His comments come following recent criticism from prominent players within Kuwait’s tourism industry that the government was not doing enough to promote the sector or provide the necessary infrastructure for its development.

HE Sheikh Mubarak AM Al Sabah, chairman of Kuwait-based Action Hotels group added that there was “limited tourism in Kuwait” due to a lack of promotional and infrastructural support by the government.

He said: “We are a very liberal country and no different from any other GCC state but we are not promoted.” However, Ghaffar said this was underway and “includes the establishment of a General Tourism Authority, under the umbrella of the Ministry of Commerce and Industry, to devise, with the assistance of UNWTO, a comprehensive strategy and action plan for the sustainable development and promotion of the sector.

He said: “In this way, the socio-economic benefits of tourism – particularly in terms of economic diversification and job creation – can be fully realised.”

This refocusing on emphasis on the sector by the government is well overdue as travel and tourism contributes just 3.7 percent to Kuwait’s total GDP and research company Euromonitor International expects this to fall to around three percent by 2019.

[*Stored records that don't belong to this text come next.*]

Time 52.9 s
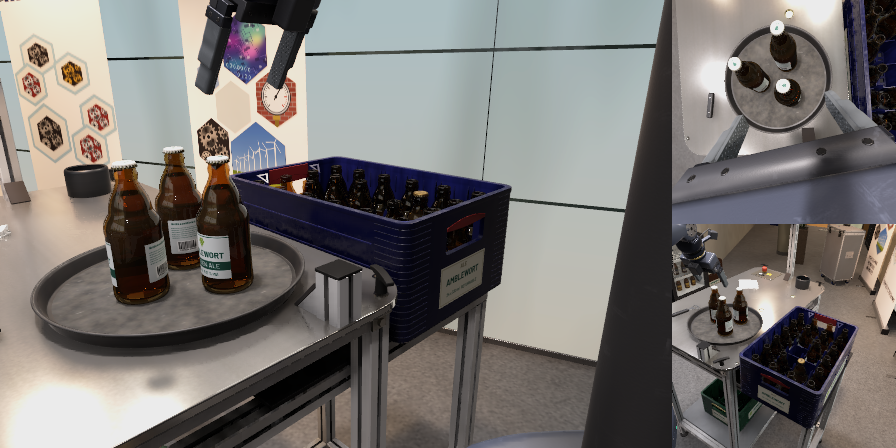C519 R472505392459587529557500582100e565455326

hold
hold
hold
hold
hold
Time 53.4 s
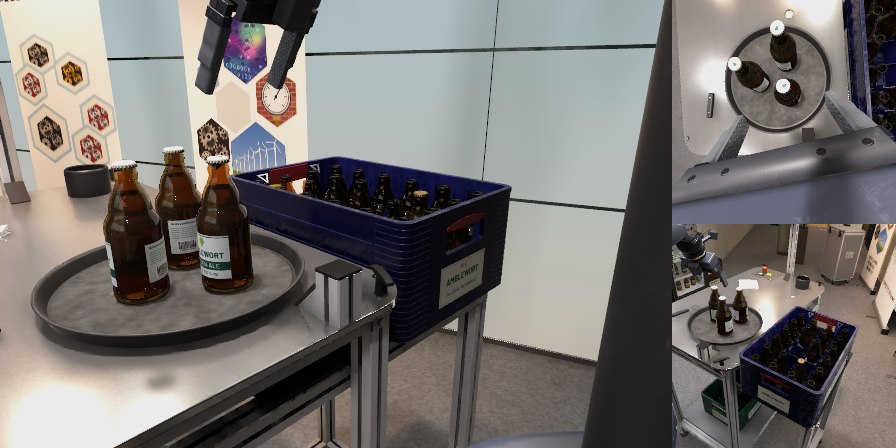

It is also expected that tourism related employment will slump from 71,000 jobs in 2009 to 65,000 jobs in 2019. The Euromonitor data showed that in 2009 just over $400m was contributed by incoming tourists to the Kuwait economy. This is unlikely to change in the short term as in May the Dubai-based research company Proleads reported there are currently more than 470 active hotel projects in the Gulf. However, only 27, or 5.7 percent, of these were planned in Kuwait, compared to 258 in the UAE, 83 in Saudi Arabia and 35 in Bahrain.